Problems to be Solved by the Invention When producing thin films using laser vapor deposition, the film is formed at the tip of a plasma state called a wax-like plume that is generated when a target is irradiated with laser light. This is because there are many oxidized and active film-forming particles at the tip of the plume, and a thin film with good properties can be obtained by forming a film at this part.

On the other hand, in general, in the laser vapor deposition method, the area irradiated with the laser beam is limited in size due to limitations of the apparatus, and the area of the target irradiated with the laser beam is a small portion of the area of the entire target. As a result, the plume is also small, especially the tip of the plume, which is extremely small. The distribution of membrane quality was large and the distribution of membrane quality was also remarkable.

Therefore, the purpose of the present invention is to solve the problem of non-uniform film formation in a small area, which is a disadvantage of laser evaporation, and to provide a method for producing a thin film with a larger area than usual, with a small distribution of film thickness and film quality, using laser evaporation.
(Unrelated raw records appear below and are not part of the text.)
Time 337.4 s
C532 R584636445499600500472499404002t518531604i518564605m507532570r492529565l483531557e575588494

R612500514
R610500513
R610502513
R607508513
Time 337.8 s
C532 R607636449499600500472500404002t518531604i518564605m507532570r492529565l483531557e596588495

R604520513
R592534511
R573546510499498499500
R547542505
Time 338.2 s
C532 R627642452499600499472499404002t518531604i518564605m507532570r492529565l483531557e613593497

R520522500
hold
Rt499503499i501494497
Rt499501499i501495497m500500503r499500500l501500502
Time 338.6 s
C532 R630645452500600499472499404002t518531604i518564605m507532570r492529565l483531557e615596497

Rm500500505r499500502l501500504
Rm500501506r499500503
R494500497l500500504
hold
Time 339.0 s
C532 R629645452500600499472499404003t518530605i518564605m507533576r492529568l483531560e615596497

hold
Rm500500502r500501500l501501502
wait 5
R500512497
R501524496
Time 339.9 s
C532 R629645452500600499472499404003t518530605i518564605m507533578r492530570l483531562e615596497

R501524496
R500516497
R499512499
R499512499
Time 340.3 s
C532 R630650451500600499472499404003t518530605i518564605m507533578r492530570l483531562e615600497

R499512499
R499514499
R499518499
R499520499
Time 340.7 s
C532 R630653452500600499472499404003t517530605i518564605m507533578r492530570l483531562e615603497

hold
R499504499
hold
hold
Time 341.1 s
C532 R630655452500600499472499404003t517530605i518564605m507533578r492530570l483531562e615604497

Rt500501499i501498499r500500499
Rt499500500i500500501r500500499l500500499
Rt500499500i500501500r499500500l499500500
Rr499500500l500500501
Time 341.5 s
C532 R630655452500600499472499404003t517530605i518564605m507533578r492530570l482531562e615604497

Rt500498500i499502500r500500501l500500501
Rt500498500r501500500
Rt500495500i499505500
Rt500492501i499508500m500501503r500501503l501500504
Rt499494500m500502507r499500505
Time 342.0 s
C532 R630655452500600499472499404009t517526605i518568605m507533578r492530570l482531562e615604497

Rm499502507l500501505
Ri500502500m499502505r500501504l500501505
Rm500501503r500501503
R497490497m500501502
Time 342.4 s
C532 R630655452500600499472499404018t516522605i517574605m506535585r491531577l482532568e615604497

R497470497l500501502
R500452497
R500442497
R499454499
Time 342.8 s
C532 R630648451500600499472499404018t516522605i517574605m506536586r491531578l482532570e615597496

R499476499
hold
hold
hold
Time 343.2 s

It's about doing.

Means for Solving the Problems According to the present invention, a method for producing a thin film by a laser evaporation method in which a target is irradiated with pulsed laser light and a thin film is deposited on a substrate placed opposite to the target is provided. There is provided a method for producing a thin film, characterized in that vapor deposition is performed by displacing the substrate in synchronization with irradiation with pulsed laser light so that the thin film is mainly deposited at positions determined by random numbers on the surface of the substrate.

The main feature of the method of the present invention is that vapor deposition is performed by displacing the substrate so that the thin film is mainly deposited at positions determined by random numbers on the substrate in the film forming chamber. This displacement of the substrate is performed in synchronization with the irradiation of pulsed laser light.

In the laser vapor deposition method, plasma, which is a collection of active film-forming particles called a plume, is generated above the position of the target that is irradiated with laser light. When a substrate is placed in a position where this plume contacts, a thin film is mainly deposited on the substrate near the tip of the plume.

Therefore, with the method of the present invention, it is possible to form a uniform thin film over a large area.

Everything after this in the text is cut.